4 Edward. W. Hobbs, Pictorial House Modelling (London, 1926). In the 1920s and 30s, the engineer Edward Walter Hobbs published a miscellany of instructional books, with subjects ranging from How to Make Model Clipper Ships to Concrete for Amateurs. The connecting principle appears to be the aim to develop skill in changing one’s environment, via the practice of this through domestic and even miniature scale. Edward. W. Hobbs, Pictorial House Modelling (London, 1926) employs carefully choreographed illustrations which demonstrate the stages of a process through the depiction of the maker’s hands, posed mid-action. A model for the making of models, his approach attempts to make an account of the tactile in the technical. ‘It is difficult to describe in words how to acquire the touch necessary to produce a really keen edge, but the knife should be worked to and fro over the stone, turning the wrist and thereby the blade of the knife at each end of the stroke…’ (Hobbs, 1926). In 1918 an engineer also named E. W. Hobbs patented a prosthetic hand.

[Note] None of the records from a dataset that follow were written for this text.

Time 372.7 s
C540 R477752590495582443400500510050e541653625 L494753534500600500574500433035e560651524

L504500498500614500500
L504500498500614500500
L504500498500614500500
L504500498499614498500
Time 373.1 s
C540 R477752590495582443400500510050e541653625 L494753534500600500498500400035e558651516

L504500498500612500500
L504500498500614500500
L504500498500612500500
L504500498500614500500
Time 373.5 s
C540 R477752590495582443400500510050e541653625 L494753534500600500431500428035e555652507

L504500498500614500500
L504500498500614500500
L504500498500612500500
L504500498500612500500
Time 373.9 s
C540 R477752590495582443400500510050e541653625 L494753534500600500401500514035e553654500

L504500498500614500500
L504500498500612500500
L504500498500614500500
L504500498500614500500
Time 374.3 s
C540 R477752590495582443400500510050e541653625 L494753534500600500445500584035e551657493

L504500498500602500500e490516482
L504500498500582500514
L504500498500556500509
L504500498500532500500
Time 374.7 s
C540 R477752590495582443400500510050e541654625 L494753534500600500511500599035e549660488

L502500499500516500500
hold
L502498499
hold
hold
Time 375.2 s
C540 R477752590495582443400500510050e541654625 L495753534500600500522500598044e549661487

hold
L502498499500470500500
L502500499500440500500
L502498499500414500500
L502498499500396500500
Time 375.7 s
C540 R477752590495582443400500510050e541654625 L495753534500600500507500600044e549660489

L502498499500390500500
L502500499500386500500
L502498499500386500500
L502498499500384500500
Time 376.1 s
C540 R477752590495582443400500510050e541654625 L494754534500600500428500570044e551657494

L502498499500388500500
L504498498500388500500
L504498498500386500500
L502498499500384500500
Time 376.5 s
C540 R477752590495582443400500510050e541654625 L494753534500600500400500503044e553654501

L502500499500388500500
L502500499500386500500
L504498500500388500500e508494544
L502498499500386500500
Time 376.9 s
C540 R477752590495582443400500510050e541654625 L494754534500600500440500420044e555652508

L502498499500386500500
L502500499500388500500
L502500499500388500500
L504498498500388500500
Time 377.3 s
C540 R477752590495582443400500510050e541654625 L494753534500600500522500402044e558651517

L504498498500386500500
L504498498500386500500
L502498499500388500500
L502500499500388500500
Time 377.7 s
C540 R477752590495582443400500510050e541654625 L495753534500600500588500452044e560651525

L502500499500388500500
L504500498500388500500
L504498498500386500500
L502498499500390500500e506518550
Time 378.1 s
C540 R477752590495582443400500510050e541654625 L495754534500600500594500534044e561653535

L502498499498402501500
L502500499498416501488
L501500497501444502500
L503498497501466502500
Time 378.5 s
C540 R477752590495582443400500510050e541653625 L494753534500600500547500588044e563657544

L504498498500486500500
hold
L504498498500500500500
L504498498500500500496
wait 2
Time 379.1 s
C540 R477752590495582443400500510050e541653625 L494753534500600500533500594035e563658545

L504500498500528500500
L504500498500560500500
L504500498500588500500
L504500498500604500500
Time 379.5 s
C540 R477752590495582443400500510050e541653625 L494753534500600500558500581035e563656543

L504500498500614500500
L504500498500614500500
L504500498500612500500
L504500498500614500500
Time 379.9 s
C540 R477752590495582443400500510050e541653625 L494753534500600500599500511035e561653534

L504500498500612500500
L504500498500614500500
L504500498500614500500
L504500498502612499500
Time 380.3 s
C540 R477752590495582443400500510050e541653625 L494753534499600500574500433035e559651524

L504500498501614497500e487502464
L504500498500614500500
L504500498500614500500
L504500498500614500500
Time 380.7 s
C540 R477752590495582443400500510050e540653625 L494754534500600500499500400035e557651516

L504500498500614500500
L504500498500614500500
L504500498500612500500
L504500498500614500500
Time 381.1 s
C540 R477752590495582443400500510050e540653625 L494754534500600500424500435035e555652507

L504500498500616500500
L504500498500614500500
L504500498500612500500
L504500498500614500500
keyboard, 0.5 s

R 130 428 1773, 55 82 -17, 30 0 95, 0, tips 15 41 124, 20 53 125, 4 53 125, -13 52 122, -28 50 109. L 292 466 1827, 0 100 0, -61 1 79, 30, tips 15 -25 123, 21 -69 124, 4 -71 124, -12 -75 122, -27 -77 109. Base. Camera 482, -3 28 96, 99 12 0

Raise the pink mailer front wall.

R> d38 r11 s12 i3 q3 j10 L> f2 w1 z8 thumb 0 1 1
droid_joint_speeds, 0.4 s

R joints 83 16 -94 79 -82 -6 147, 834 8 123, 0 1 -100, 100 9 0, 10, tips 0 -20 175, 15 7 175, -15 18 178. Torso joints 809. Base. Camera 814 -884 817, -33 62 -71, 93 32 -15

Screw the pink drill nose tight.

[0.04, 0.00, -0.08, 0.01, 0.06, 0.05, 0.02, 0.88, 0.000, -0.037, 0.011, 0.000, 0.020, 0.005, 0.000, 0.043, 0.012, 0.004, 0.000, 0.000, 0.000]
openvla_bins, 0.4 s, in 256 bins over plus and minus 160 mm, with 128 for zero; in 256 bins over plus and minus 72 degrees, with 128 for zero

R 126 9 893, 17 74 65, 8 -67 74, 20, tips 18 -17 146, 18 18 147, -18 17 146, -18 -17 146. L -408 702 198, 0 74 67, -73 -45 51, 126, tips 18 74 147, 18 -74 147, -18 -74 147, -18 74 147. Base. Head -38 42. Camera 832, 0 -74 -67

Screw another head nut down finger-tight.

5 Richard Sennett, The Craftsman (London: Penguin, 2009), p. 95.
Figure 1: Unknown photographer, From image verso: “2 cycles on drill press showing ‘HABIT’ positioning after transporting. Note the ‘hesitation’ before ‘grasping.’”, c. 1915, stereoscopic photograph, Frank B. Gilbreth Motion Study Photographs (1913–1917) Collection at the The Kheel Center for Labor-Management Documentation and Archives, Cornell University. The image has been cropped and the colour changed. Image is licensed under a Creative Commons Attribution 4.0 International license.